We are a city with some of the best Ethiopian food in the country, a rural love of hunting and therefore love of eating offal, and where some of our longstanding best restaurants include Vietnamese and Cuban spots. Lots of similarly sized cities don’t have Laotian food or the breadth of taco spots we have or as many punk spots serving us wild fare. Those places are still here because Minneapolis residents go there.
And look—a non adventurous food city wouldn’t eat kimchi or pickles on pizza.

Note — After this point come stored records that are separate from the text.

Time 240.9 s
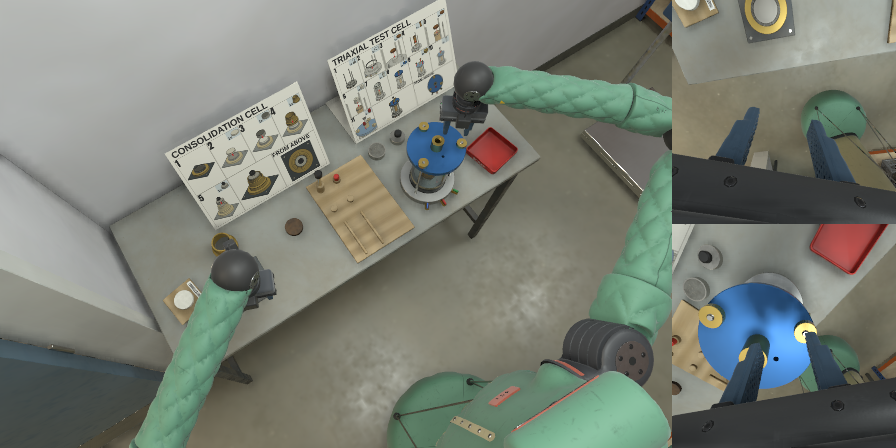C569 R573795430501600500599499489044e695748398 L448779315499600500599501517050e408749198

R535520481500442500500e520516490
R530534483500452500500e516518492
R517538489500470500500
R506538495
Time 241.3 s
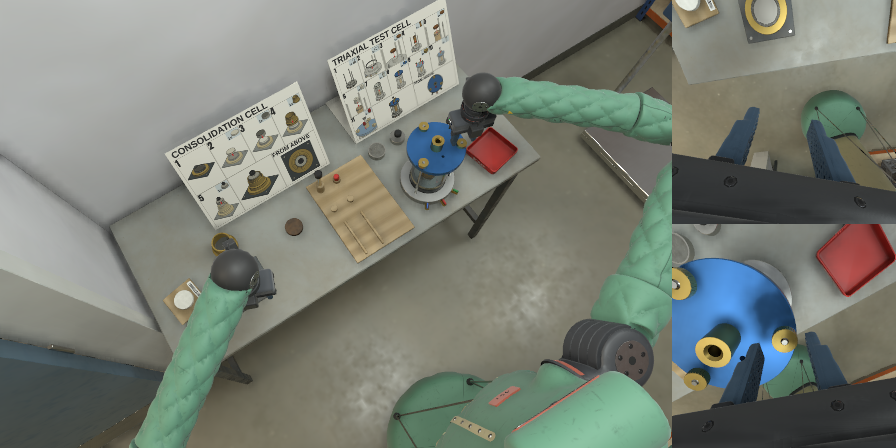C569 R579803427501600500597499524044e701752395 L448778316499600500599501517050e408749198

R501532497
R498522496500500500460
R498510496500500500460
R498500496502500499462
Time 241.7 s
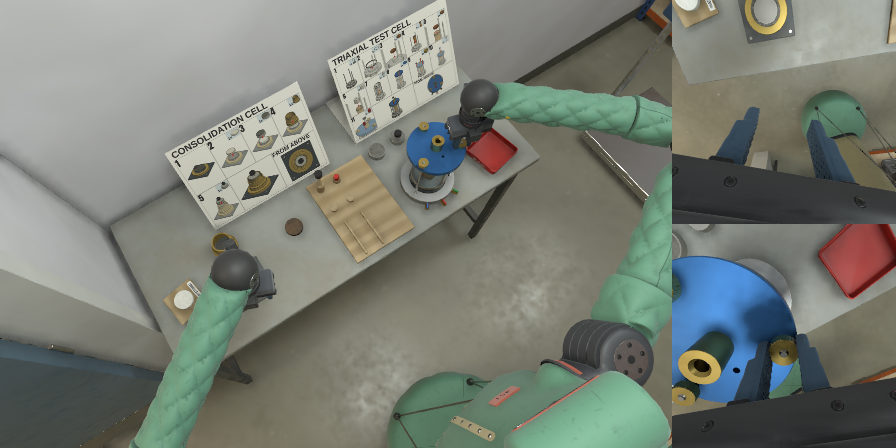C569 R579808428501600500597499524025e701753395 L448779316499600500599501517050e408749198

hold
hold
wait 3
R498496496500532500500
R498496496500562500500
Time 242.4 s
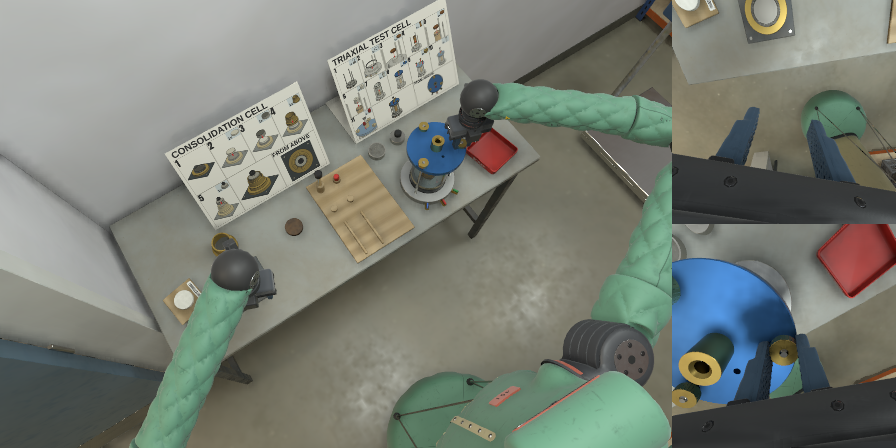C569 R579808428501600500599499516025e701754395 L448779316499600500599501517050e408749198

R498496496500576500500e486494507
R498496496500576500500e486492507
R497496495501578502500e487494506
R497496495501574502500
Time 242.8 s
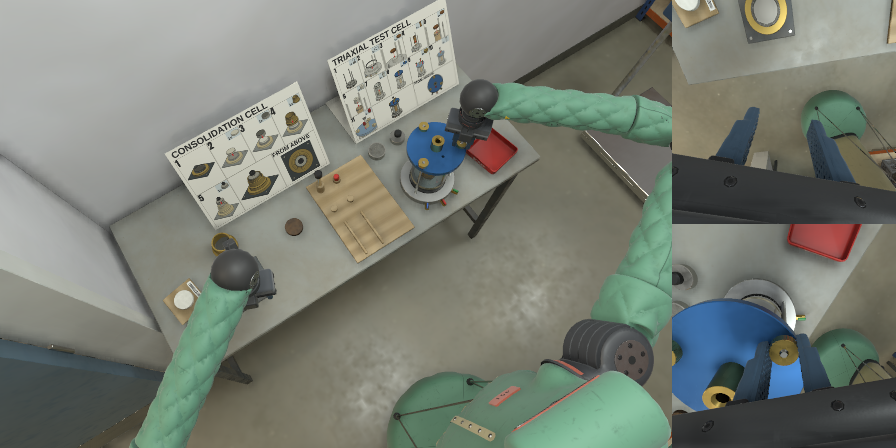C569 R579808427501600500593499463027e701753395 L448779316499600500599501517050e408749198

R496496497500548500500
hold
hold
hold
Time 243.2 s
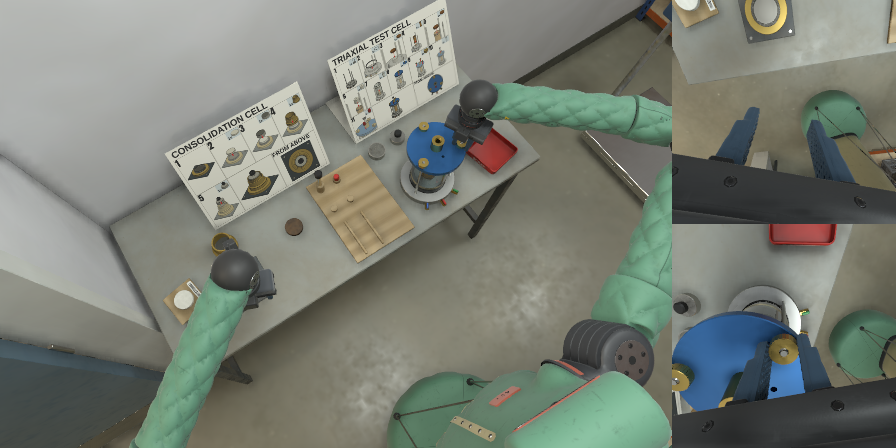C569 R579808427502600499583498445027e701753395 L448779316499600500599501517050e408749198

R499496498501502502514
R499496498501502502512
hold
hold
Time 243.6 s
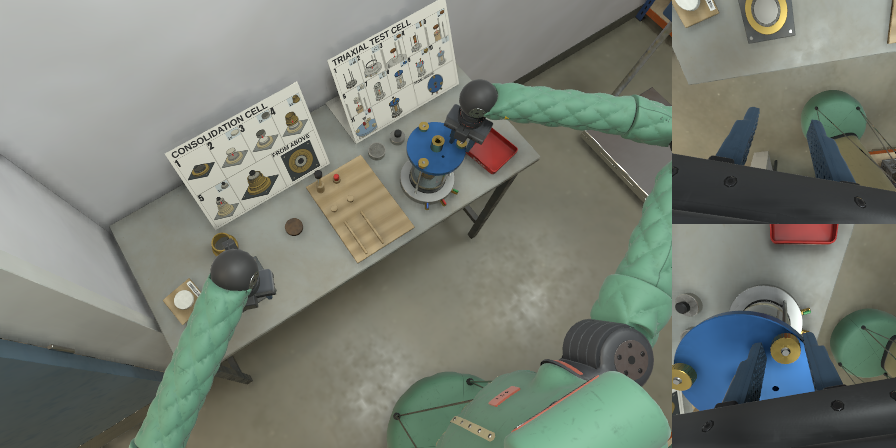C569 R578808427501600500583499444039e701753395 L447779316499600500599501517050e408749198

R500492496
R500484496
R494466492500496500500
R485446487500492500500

As a woman who travels across the country to eat, Twin Cities residents eat more globally than most places I travel to—and we eat ingredients you couldn’t serve in those places, either, like walleye mousse. Sure, Minnesotans can’t handle spicy food a lot of the time but that’s because spice tolerance is built with time. But when chefs trust us, we do show up.
I recommend eating your way through the Minneapolis slice shops of yore, good or bad, because pizza is about more than high dollar branding and celebrity chefs.
Mid slice shop pizza is as Minnesotan as lutefisk—a food that is as adventurous to eat as it is our tradition.
This is why it matters: as long as local chefs keep perpetuating the idea that Minnesotans are not adventurous eaters (that things as basic as pizza are foreign to us) even as restaurant after restaurant proves them wrong, their dreams of being seen as a national food city will always be squandered.